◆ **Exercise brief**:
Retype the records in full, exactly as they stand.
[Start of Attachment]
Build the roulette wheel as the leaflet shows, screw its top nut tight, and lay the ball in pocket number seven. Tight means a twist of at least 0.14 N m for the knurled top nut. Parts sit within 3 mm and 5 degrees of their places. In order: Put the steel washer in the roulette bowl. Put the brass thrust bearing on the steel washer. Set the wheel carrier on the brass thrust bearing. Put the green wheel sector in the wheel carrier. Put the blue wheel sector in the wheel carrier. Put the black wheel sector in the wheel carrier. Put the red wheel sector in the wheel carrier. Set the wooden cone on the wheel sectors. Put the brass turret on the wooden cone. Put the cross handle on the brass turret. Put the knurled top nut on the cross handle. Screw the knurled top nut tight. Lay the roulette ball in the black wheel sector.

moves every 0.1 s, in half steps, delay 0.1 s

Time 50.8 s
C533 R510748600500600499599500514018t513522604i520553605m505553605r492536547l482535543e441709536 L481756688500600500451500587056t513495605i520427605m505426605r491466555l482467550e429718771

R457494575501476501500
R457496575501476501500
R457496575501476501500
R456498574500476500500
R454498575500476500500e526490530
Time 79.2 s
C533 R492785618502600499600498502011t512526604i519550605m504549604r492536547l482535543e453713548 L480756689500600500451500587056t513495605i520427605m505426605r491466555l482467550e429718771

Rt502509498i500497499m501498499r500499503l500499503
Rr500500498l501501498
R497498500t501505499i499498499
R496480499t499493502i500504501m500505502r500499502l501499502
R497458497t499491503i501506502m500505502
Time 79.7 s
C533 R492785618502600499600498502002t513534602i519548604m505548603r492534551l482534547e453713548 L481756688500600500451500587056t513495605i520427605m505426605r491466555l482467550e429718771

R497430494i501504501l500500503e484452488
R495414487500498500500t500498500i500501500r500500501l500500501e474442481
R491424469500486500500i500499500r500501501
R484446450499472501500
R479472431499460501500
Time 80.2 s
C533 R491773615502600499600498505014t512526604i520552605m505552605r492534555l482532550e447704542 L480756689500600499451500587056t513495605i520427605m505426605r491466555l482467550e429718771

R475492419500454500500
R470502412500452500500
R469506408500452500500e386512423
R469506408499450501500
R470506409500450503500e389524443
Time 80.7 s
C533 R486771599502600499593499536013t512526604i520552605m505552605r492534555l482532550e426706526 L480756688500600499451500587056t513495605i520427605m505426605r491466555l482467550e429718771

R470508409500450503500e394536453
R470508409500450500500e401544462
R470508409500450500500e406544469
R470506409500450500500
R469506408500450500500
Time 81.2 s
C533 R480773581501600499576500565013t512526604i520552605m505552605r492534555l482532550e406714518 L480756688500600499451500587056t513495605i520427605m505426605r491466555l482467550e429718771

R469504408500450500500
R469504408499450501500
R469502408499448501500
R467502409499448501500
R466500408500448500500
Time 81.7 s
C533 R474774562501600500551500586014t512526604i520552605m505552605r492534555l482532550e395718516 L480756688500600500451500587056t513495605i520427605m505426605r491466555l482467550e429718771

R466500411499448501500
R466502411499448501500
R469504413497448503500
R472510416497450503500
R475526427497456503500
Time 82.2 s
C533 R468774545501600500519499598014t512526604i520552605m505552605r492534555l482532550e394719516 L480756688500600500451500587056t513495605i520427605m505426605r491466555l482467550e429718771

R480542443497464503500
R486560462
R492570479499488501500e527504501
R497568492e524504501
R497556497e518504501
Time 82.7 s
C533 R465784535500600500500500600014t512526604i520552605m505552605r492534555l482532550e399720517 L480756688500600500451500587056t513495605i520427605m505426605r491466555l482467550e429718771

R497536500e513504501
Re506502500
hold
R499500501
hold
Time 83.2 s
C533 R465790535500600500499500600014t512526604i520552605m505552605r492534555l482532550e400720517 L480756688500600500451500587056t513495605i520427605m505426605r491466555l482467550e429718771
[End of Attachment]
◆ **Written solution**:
Build the roulette wheel as the leaflet shows, screw its top nut tight, and lay the ball in pocket number seven. Tight means a twist of at least 0.14 N m for the knurled top nut. Parts sit within 3 mm and 5 degrees of their places. In order: Put the steel washer in the roulette bowl. Put the brass thrust bearing on the steel washer. Set the wheel carrier on the brass thrust bearing. Put the green wheel sector in the wheel carrier. Put the blue wheel sector in the wheel carrier. Put the black wheel sector in the wheel carrier. Put the red wheel sector in the wheel carrier. Set the wooden cone on the wheel sectors. Put the brass turret on the wooden cone. Put the cross handle on the brass turret. Put the knurled top nut on the cross handle. Screw the knurled top nut tight. Lay the roulette ball in the black wheel sector.

moves every 0.1 s, in half steps, delay 0.1 s

Time 50.8 s
C533 R510748600500600499599500514018t513522604i520553605m505553605r492536547l482535543e441709536 L481756688500600500451500587056t513495605i520427605m505426605r491466555l482467550e429718771

R457494575501476501500
R457496575501476501500
R457496575501476501500
R456498574500476500500
R454498575500476500500e526490530
Time 79.2 s
C533 R492785618502600499600498502011t512526604i519550605m504549604r492536547l482535543e453713548 L480756689500600500451500587056t513495605i520427605m505426605r491466555l482467550e429718771

Rt502509498i500497499m501498499r500499503l500499503
Rr500500498l501501498
R497498500t501505499i499498499
R496480499t499493502i500504501m500505502r500499502l501499502
R497458497t499491503i501506502m500505502
Time 79.7 s
C533 R492785618502600499600498502002t513534602i519548604m505548603r492534551l482534547e453713548 L481756688500600500451500587056t513495605i520427605m505426605r491466555l482467550e429718771

R497430494i501504501l500500503e484452488
R495414487500498500500t500498500i500501500r500500501l500500501e474442481
R491424469500486500500i500499500r500501501
R484446450499472501500
R479472431499460501500
Time 80.2 s
C533 R491773615502600499600498505014t512526604i520552605m505552605r492534555l482532550e447704542 L480756689500600499451500587056t513495605i520427605m505426605r491466555l482467550e429718771

R475492419500454500500
R470502412500452500500
R469506408500452500500e386512423
R469506408499450501500
R470506409500450503500e389524443
Time 80.7 s
C533 R486771599502600499593499536013t512526604i520552605m505552605r492534555l482532550e426706526 L480756688500600499451500587056t513495605i520427605m505426605r491466555l482467550e429718771

R470508409500450503500e394536453
R470508409500450500500e401544462
R470508409500450500500e406544469
R470506409500450500500
R469506408500450500500
Time 81.2 s
C533 R480773581501600499576500565013t512526604i520552605m505552605r492534555l482532550e406714518 L480756688500600499451500587056t513495605i520427605m505426605r491466555l482467550e429718771

R469504408500450500500
R469504408499450501500
R469502408499448501500
R467502409499448501500
R466500408500448500500
Time 81.7 s
C533 R474774562501600500551500586014t512526604i520552605m505552605r492534555l482532550e395718516 L480756688500600500451500587056t513495605i520427605m505426605r491466555l482467550e429718771

R466500411499448501500
R466502411499448501500
R469504413497448503500
R472510416497450503500
R475526427497456503500
Time 82.2 s
C533 R468774545501600500519499598014t512526604i520552605m505552605r492534555l482532550e394719516 L480756688500600500451500587056t513495605i520427605m505426605r491466555l482467550e429718771

R480542443497464503500
R486560462
R492570479499488501500e527504501
R497568492e524504501
R497556497e518504501
Time 82.7 s
C533 R465784535500600500500500600014t512526604i520552605m505552605r492534555l482532550e399720517 L480756688500600500451500587056t513495605i520427605m505426605r491466555l482467550e429718771

R497536500e513504501
Re506502500
hold
R499500501
hold
Time 83.2 s
C533 R465790535500600500499500600014t512526604i520552605m505552605r492534555l482532550e400720517 L480756688500600500451500587056t513495605i520427605m505426605r491466555l482467550e429718771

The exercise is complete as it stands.